Cláudia parece assustada, não sabendo muito bem por onde começar a falar sobre o assunto.
- Sabes as dificuldades que passamos aqui na aldeia e como está toda
esta situação e, depois de conversar com o pai e com o teu irmão, chegámos à conclusão de que o melhor para todos nós seria ir embora. Viajaremos ainda esta semana para a Europa, vamos começar a viver em Portugal, Lisboa, onde mora a tua tia Alice.
Maurícia recebe esta notícia de uma forma desagradável. Como poderia deixar os seus amigos, o namorado, a escola, os vizinhos e a aldeia onde crescera? Mas, de certa forma sabia que isto iria ser uma mudança na vida dos quatro, todos teriam de abdicar.
Na manhã seguinte, era mais um dia, com uma rotina monótona. Levantou-se, preparou-se, comeu e seguiu o caminho habitual. Apesar de ser algo repetitivo, Maurícia não se importava, pois gostava muito de ir para a escola. Mas, neste dia sentia algo fora do comum, quase como se fosse um vazio. Sabia que era por causa do que a mãe lhe tinha dito. Este seria um dos últimos dias dela naquele sítio. Passaram-se mais três dias assim, a única coisa que tinha que fazer de modo diferente era ajudar a arrumar todas as coisas.
- Finalmente chegou o dia! – disse o irmão.
- Não sei como consegues estar tão entusiasmado para esta viagem –respondeu Maurícia num tom triste.
- Meninos, chega de conversas e vamos partir, ainda temos um longo caminho a percorrer – interrompeu o pai.
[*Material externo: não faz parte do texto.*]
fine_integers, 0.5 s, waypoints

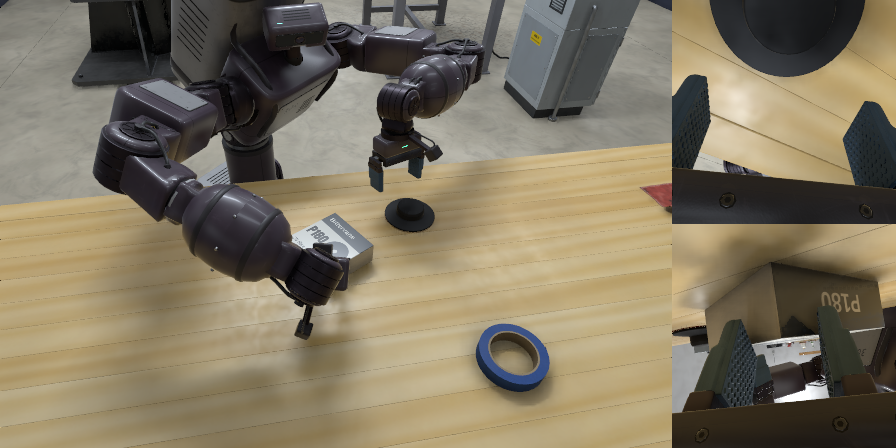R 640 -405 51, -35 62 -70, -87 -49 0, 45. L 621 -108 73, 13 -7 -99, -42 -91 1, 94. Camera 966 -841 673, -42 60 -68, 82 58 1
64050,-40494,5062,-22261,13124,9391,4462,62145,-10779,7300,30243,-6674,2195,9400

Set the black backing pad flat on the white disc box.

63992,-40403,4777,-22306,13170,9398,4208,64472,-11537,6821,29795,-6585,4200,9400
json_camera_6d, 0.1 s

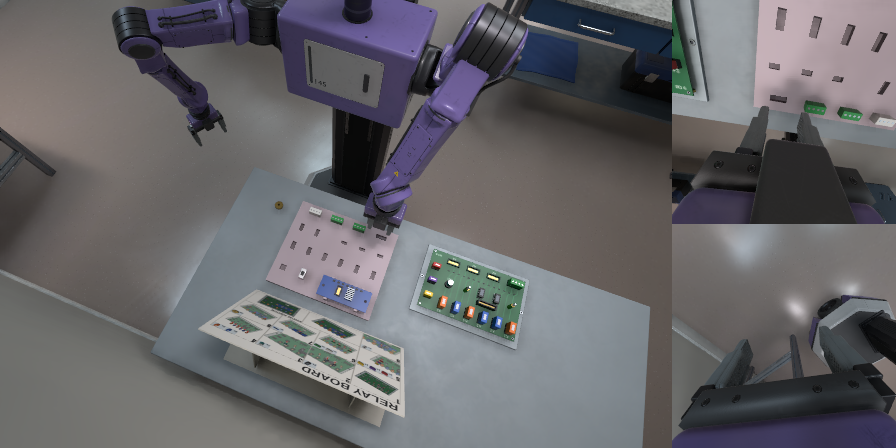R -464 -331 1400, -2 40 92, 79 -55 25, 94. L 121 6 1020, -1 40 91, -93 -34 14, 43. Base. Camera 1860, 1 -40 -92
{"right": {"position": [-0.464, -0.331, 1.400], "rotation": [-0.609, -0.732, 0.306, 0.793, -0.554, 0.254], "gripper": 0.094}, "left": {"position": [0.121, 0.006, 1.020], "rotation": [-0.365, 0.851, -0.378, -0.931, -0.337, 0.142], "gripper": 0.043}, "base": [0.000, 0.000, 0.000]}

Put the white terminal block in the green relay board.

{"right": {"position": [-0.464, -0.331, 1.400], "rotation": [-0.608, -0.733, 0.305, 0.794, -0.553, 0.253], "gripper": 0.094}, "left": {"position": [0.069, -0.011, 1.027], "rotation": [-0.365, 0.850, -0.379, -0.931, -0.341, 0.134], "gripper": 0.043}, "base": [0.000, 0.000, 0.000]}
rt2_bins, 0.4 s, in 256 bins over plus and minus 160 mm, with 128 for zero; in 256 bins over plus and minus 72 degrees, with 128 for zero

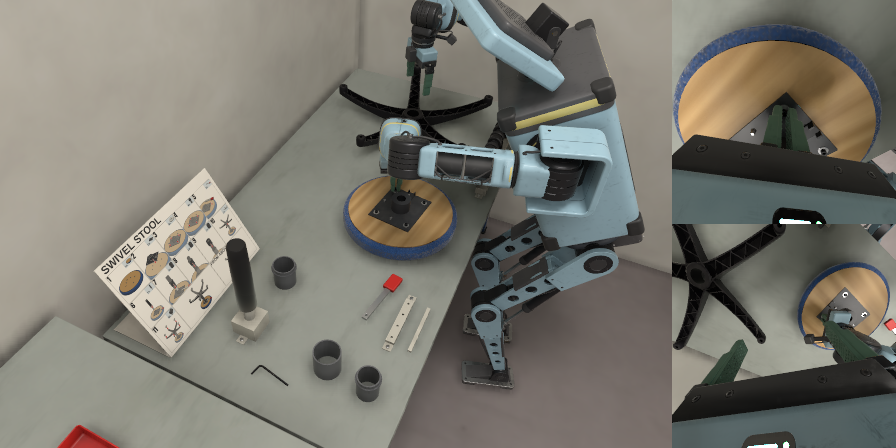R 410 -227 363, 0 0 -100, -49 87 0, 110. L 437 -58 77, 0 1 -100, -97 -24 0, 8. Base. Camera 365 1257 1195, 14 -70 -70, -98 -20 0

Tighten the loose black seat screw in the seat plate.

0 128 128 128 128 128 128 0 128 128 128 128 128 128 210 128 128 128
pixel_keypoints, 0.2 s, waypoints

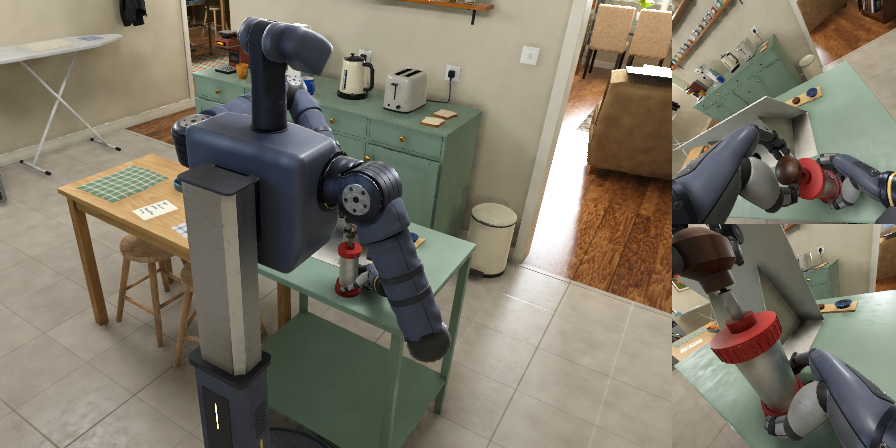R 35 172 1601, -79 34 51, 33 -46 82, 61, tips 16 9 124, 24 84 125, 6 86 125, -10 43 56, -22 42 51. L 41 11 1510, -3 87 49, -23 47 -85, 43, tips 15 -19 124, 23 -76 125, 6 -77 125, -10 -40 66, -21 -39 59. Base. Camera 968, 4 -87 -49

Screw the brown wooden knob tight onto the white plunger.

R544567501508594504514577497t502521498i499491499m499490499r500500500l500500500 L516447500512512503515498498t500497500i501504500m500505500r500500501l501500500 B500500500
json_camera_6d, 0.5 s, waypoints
Estava um dia ensolarado quando embarcam no avião que os levaria até ao destino, Lisboa. Maurícia passou a viagem toda sem falar, com um ar melancólico. Já os pais e o irmão estavam animados com a viagem, ansiosos para conhecer um novo país. Assim que descolaram, sentiram a emoção e a felicidade de que poderiam finalmente ter uma vida melhor.
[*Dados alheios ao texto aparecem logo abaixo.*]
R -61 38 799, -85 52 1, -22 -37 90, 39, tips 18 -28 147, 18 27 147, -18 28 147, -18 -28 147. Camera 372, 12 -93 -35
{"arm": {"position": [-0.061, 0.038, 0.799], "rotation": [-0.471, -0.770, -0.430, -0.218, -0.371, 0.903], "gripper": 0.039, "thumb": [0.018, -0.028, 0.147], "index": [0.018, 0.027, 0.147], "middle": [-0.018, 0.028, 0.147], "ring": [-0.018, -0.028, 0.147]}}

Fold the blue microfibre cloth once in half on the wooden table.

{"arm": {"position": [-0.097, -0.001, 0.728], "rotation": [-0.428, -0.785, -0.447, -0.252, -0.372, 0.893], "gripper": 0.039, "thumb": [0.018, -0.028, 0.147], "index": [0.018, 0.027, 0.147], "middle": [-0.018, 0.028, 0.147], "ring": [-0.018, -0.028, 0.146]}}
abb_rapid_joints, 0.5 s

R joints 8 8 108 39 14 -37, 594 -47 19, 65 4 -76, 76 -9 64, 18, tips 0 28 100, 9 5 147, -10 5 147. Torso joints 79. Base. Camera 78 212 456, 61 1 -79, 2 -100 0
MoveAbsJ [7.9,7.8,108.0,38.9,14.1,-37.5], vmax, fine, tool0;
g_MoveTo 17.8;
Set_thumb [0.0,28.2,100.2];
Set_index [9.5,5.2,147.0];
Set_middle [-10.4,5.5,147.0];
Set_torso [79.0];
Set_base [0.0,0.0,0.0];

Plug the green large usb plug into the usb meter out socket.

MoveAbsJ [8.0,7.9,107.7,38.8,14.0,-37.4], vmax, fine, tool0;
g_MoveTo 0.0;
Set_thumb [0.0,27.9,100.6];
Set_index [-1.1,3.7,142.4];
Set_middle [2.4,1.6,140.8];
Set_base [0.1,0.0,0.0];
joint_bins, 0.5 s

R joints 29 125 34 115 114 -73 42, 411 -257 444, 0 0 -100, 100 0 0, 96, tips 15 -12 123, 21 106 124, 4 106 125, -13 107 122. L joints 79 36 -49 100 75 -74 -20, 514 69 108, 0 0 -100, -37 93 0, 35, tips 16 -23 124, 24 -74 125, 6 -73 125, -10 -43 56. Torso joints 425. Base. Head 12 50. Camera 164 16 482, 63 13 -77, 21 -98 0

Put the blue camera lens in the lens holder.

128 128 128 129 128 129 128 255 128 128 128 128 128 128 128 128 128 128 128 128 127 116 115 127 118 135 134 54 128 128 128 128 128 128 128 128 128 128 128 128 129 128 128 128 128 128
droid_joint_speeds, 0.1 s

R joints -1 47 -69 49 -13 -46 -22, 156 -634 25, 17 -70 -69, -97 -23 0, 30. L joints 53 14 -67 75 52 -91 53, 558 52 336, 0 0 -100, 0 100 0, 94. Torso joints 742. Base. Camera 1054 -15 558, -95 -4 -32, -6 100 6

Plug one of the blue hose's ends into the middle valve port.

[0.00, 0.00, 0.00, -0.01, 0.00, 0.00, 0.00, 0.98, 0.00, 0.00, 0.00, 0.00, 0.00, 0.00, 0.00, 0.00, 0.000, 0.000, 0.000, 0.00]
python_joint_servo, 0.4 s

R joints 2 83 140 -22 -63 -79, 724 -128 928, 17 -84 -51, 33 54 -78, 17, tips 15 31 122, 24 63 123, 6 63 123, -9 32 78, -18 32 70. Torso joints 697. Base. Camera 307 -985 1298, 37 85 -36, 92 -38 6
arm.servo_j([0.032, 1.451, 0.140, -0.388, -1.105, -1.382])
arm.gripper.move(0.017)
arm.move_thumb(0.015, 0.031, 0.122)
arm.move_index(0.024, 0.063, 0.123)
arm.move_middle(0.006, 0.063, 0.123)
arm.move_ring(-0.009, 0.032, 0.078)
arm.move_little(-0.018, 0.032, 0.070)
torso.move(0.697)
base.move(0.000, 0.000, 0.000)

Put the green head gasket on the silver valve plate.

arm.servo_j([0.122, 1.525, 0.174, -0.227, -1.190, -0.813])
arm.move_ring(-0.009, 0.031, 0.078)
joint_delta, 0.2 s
Enquanto subiam cada vez mais alto, Maurícia olhava pela janela e via as nuvens brancas espalhadas pelo céu azul. O coração dela enchia-se de tristeza, ao relembrar-se de todas as memórias de Guadalajara.
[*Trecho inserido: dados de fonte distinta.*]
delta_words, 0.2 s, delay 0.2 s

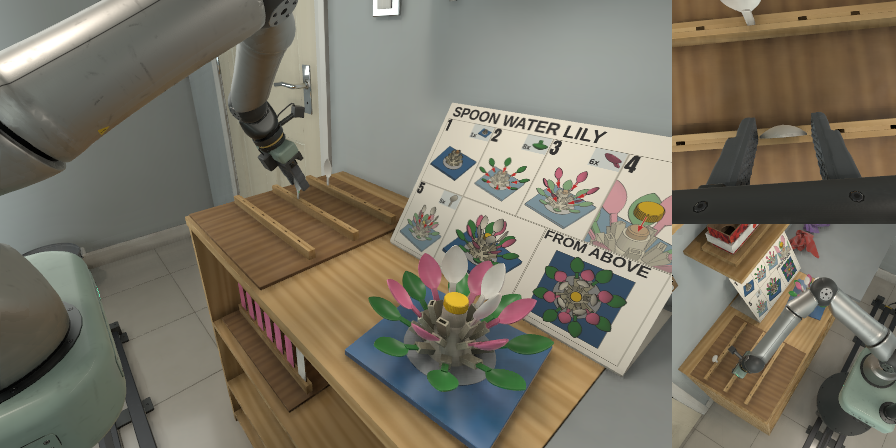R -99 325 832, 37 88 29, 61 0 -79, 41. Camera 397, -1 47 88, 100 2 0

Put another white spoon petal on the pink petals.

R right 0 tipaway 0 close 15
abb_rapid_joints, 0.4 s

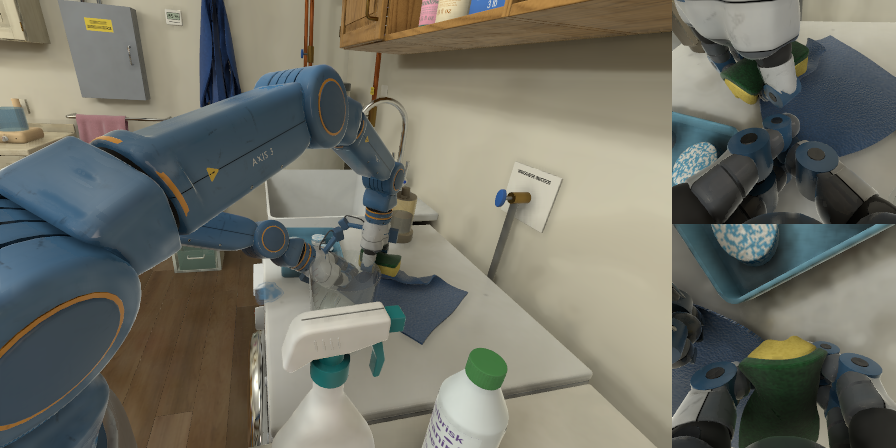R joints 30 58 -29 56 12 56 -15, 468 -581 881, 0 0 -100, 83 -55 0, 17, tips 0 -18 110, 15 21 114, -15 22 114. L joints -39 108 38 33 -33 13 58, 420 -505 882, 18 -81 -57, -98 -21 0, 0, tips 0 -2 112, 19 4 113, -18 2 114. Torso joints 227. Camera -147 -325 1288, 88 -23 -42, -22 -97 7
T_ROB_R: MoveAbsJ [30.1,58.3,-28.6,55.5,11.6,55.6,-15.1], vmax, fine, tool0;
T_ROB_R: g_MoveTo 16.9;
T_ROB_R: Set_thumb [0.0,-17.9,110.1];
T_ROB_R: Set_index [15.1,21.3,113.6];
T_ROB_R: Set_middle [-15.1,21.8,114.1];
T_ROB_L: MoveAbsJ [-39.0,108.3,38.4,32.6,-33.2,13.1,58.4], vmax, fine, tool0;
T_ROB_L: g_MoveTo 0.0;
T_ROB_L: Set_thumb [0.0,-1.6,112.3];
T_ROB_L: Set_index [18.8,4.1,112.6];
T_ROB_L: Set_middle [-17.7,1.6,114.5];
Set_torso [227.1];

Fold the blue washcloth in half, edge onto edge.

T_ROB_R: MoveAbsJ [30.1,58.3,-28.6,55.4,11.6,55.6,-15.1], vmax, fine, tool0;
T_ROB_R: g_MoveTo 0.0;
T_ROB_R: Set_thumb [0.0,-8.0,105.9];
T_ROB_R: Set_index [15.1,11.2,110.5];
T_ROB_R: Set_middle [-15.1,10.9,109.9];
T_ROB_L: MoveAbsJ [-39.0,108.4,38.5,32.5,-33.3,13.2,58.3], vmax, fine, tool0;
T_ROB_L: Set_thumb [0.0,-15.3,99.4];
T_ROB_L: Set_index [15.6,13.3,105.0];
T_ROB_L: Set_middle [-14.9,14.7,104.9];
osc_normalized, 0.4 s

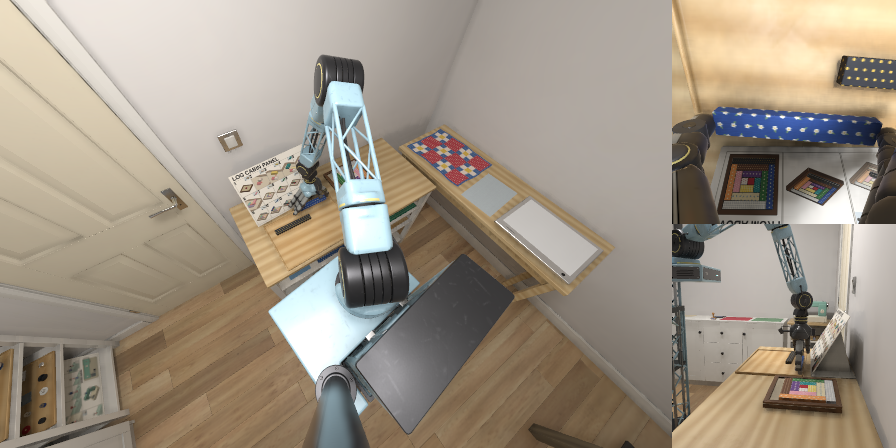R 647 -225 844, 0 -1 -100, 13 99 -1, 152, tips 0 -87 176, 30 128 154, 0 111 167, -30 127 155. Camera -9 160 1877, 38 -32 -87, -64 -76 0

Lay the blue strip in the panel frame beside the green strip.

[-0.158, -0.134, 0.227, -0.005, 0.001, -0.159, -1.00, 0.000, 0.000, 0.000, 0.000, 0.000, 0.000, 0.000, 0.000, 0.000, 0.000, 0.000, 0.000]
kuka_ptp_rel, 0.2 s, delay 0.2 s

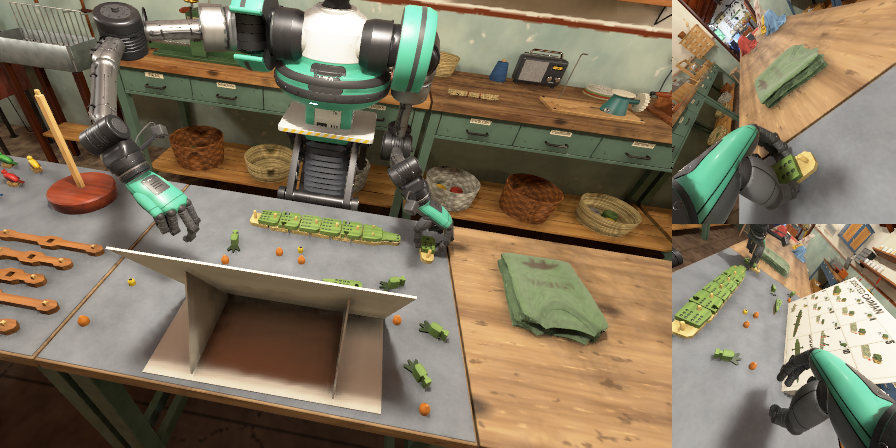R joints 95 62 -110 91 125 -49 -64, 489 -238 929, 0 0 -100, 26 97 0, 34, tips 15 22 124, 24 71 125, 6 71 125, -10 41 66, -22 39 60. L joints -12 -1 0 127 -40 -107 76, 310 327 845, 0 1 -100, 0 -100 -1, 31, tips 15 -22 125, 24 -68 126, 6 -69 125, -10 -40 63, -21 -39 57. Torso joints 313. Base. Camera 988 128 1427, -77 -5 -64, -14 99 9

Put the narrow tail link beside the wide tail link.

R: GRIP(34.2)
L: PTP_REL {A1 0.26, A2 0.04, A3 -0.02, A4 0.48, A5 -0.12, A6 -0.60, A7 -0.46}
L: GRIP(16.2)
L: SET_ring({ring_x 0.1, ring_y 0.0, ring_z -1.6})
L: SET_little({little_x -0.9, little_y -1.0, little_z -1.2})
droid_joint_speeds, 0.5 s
No avião, conheceu uma menina que se chamava Mariana, que também
estava a caminho de Lisboa. Durante o voo, começaram a conversar e perceberam rapidamente que tinham muito em comum. Contaram histórias, interesses e sonhos. Parecia que já se conheciam há anos. Partilhavam do mesmo vazio e da mesma tristeza. Ao verificarem que o avião se aproximava do destino, trocaram o número de telemóvel e prometeram manter-se em contacto.
Nas semanas seguintes, conversaram regularmente. Contavam tudo o que se passava e sentiam uma à outra. Apoiavam-se sempre nos momentos difíceis, mas também celebravam juntas as conquistas e alegrias de ambas, tendo sempre uma forte conexão.
Mas essa ligação ia além das emoções e experiências. Elas compartilhavam uma compreensão mútua, uma sintonia que poucas pessoas conseguiriam entender. Não precisavam de palavras para saber o que a outra estava a pensar ou sentir, o que muitas das vezes permitia que se apoiassem mutuamente, mesmo estando fisicamente distantes.
Maurícia e Mariana decidiram encontrar-se novamente, desta vez num sítio intermédio, que ficava entre as suas novas casas. Passaram alguns dias maravilhosos juntas, explorando a cidade e criando memórias recentes. Foram o pilar uma da outra naqueles dias que supostamente iriam ser de grande tristeza.
Assim, tornaram-se amigas muito próximas, visitando-se sempre que possível. O encontro casual num avião deu origem a uma amizade profunda e duradora, prova de que as conexões mais improváveis podem florescer em algo especial.